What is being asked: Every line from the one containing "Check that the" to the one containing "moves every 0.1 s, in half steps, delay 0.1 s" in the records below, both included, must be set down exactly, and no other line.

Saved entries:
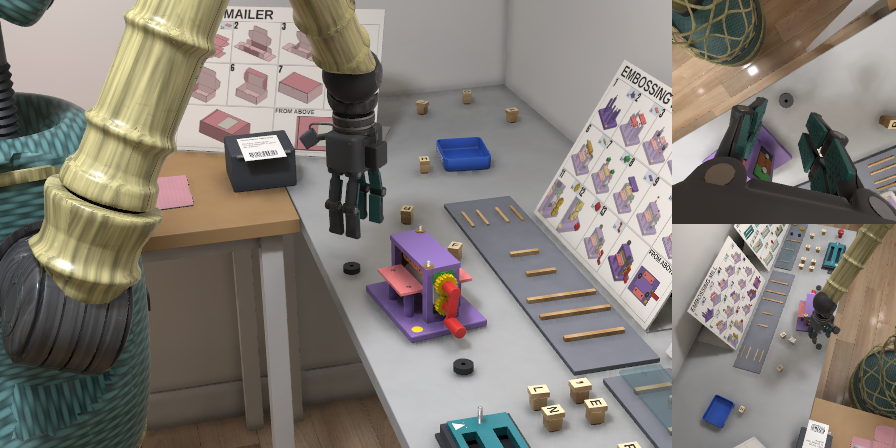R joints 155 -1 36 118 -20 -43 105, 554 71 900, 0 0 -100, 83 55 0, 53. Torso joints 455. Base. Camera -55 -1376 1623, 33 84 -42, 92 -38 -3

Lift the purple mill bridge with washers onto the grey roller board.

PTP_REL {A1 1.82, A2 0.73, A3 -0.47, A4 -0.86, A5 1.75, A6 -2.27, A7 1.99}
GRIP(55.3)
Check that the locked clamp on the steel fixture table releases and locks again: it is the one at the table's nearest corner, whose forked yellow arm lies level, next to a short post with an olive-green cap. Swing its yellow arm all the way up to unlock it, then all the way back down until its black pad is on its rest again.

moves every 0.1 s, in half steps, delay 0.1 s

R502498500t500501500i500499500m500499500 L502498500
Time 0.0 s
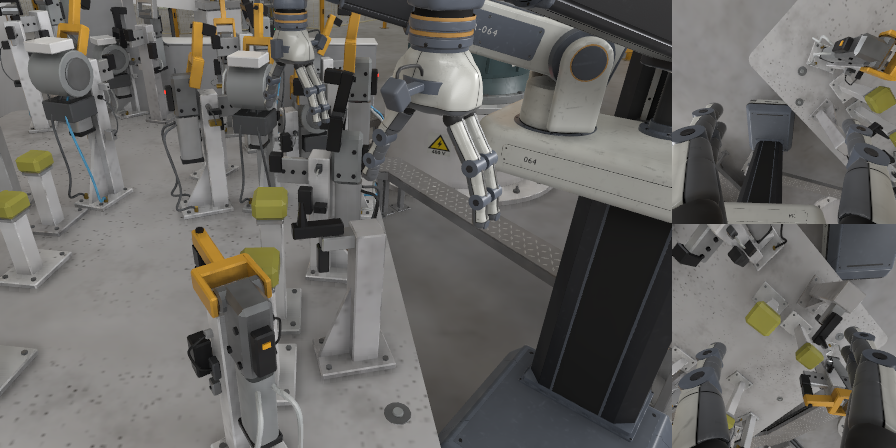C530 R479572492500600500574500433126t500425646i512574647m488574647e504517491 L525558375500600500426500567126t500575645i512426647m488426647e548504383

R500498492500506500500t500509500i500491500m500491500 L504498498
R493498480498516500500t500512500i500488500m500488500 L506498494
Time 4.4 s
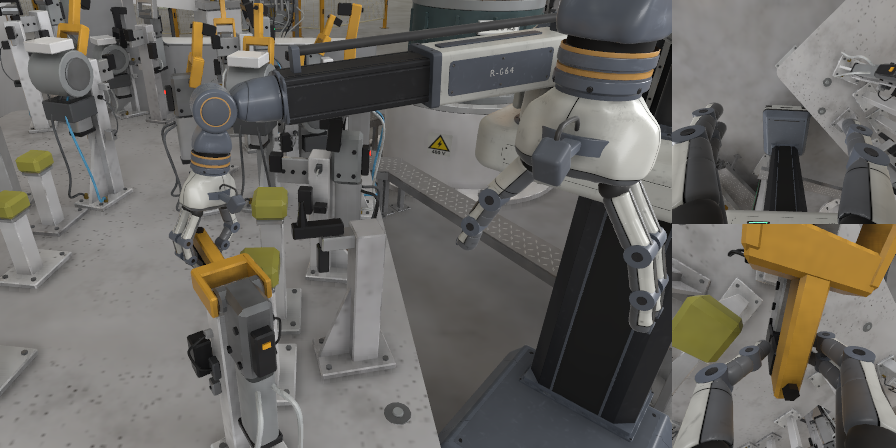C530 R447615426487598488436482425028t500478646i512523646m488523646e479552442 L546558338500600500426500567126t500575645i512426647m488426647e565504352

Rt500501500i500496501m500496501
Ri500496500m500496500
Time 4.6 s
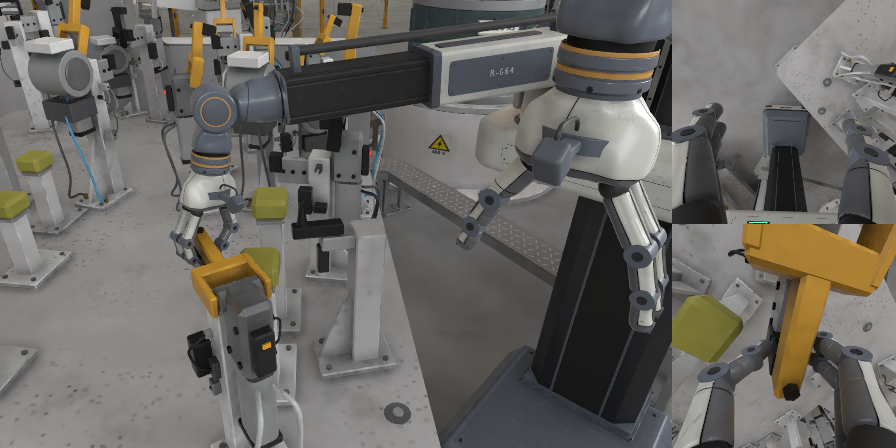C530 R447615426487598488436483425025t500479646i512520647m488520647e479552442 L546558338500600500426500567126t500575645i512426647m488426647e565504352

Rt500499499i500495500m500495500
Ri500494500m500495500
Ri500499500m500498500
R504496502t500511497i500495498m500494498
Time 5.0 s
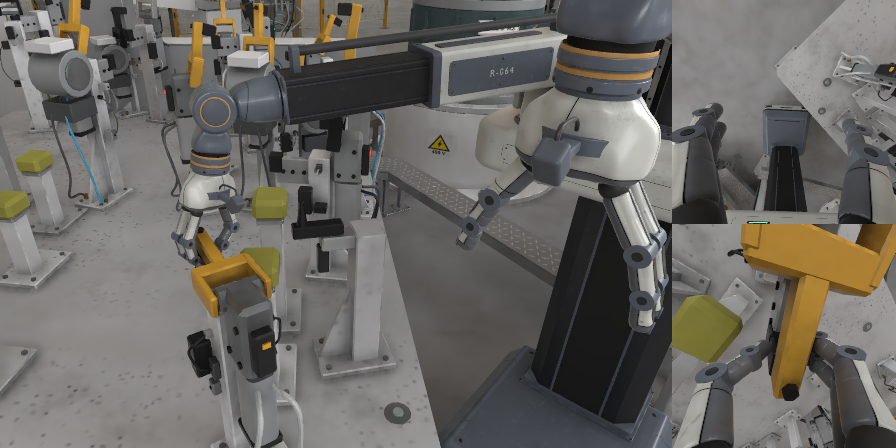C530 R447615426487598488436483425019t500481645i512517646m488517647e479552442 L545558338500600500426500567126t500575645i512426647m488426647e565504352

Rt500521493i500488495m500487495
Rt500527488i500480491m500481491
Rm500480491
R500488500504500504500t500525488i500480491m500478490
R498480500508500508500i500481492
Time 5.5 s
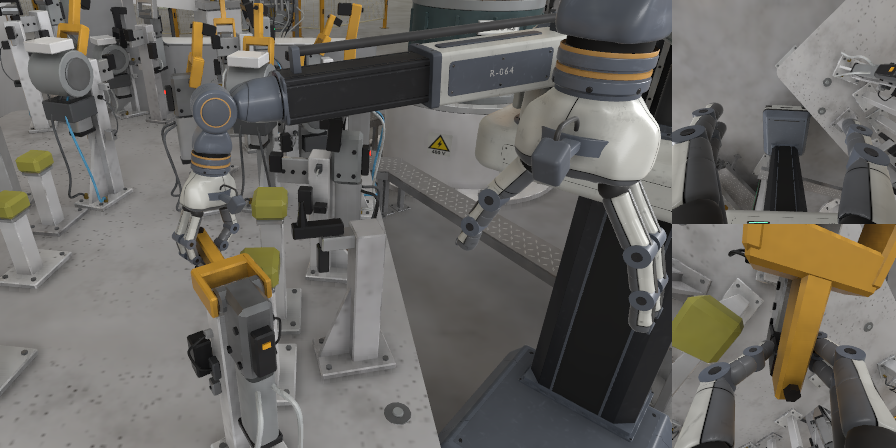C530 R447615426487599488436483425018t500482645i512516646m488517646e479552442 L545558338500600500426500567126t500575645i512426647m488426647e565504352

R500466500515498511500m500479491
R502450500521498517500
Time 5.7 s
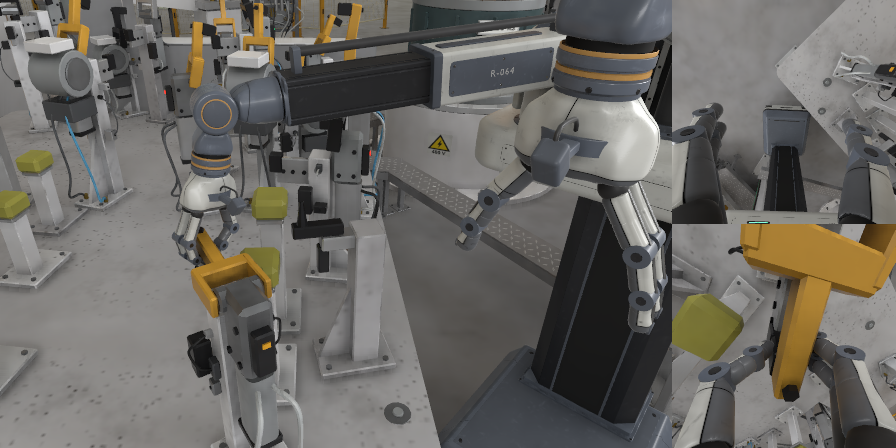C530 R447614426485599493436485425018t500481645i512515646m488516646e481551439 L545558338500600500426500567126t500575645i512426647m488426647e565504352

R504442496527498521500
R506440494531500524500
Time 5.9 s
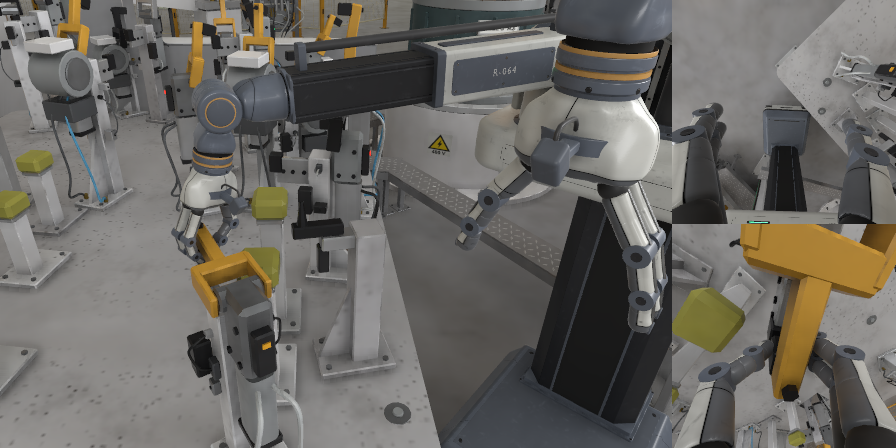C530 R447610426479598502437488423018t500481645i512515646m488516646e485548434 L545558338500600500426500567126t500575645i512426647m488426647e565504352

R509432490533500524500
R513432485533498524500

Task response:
Check that the locked clamp on the steel fixture table releases and locks again: it is the one at the table's nearest corner, whose forked yellow arm lies level, next to a short post with an olive-green cap. Swing its yellow arm all the way up to unlock it, then all the way back down until its black pad is on its rest again.

moves every 0.1 s, in half steps, delay 0.1 s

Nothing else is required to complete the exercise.